Um dia depois que a Standard & Poor''s (S&P) contestou a credibilidade das contas públicas do Brasil, reduzindo a perspectiva positiva das condições macroeconômicas do País, que saiu de "estável" para "negativa", o ministro da Previdência Social, Garibaldi Alves, afirmou que não é politicamente viável no momento realizar algum tipo de reforma da Previdência. "Acredito que possa ocorrer, e sou favorável à reeleição da presidente Dilma, apenas no primeiro ano do seu segundo mandato", disse, após participar de evento a favor da formalização do emprego, realizado na sede da União Geral dos Trabalhadores (UGT) em São Paulo.

CARLA ARAÚJO, Agencia Estado

07 de junho de 2013 | 13h52

De acordo com Garibaldi Alves, o Congresso terá de se aprofundar no tema, mas a preocupação do governo é que as mudanças não incidam sobre quem tem os direitos fixados. Nesta quinta-feira, a Previdência Social divulgou que o déficit em abril do Instituto Nacional do Seguro Social (INSS), sistema público que atende os trabalhadores do setor privado no País, somou R$ 6,18 bilhões em abril, com alta de 8,5% frente ao mesmo período de 2012.

Segundo ele, esse quadro só será revertido após 2030. Garibaldi Alves afirmou, no entanto, que o déficit é causado por conta de previdência rural. "O resultado da cobrança do PIS/Cofins deveria vir para a previdência, mas ele historicamente não vem.

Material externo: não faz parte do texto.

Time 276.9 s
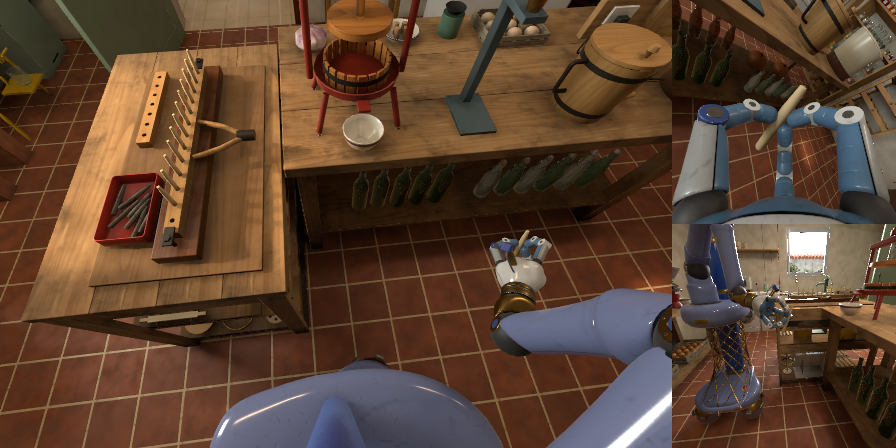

É isso que causa esse déficit, que é coberto pelo Tesouro", disse.

Para Garibaldi, apesar dessa situação, o País mantém uma situação de alguma sustentabilidade, se comparado, por exemplo, com alguns países da Europa. "Na Europa, está havendo corte de benefícios e aumento da idade mínima. Lá, há uma idade mínima, e aqui não. Este é um desafio", disse, completando que o País tem que se preocupar com a situação também no futuro, por conta do envelhecimento da população.

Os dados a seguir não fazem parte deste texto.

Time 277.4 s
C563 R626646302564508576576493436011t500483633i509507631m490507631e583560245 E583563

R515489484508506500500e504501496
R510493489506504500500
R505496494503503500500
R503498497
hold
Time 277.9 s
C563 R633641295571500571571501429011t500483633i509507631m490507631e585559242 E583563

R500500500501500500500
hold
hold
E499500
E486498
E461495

Garibaldi descartou ainda alguma definição por parte do governo sobre o fim do fator previdenciário. "No momento não temos condições de oferecer propostas governamentais para isso. Em algum momento podemos ter alguma decisão no Congresso, mas o governo não tem uma alternativa para isso, dada a situação econômica."

Brincadeira

Garibaldi contou aos participantes da reunião na UGT que pegou carona no avião do ministro Guido Mantega e brincou com a situação de seu primo, o deputado Henrique Eduardo Alves (PMDB-PE), presidente da Câmara, dizendo que ele vai mudar as políticas econômicas quando assumir interinamente a presidência da República amanhã - já que a presidente Dilma Rousseff e o vice, Michel Temer, devem viajar. "Disse a ele que o novo presidente ia mudar a economia e ele respondeu que apenas não gostaria de ser demitido". Garibaldi, no entanto, fez questão de frisar que toda a conversa foi em tom de brincadeira.

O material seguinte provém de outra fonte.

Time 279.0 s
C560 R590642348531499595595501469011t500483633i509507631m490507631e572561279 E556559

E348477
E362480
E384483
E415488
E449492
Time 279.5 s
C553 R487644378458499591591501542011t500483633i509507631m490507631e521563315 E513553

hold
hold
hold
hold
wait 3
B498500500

Questionado sobre a avaliação do ex-ministro Delfim Netto, que disse em entrevista que somente a busca de um ajuste fiscal sério, especialmente pelo déficit nominal zero, irá resgatar a credibilidade do governo junto ao mercado, Garibaldi afirmou que "não está habilitado para dar opinião em um debate entre Delfim e Mantega".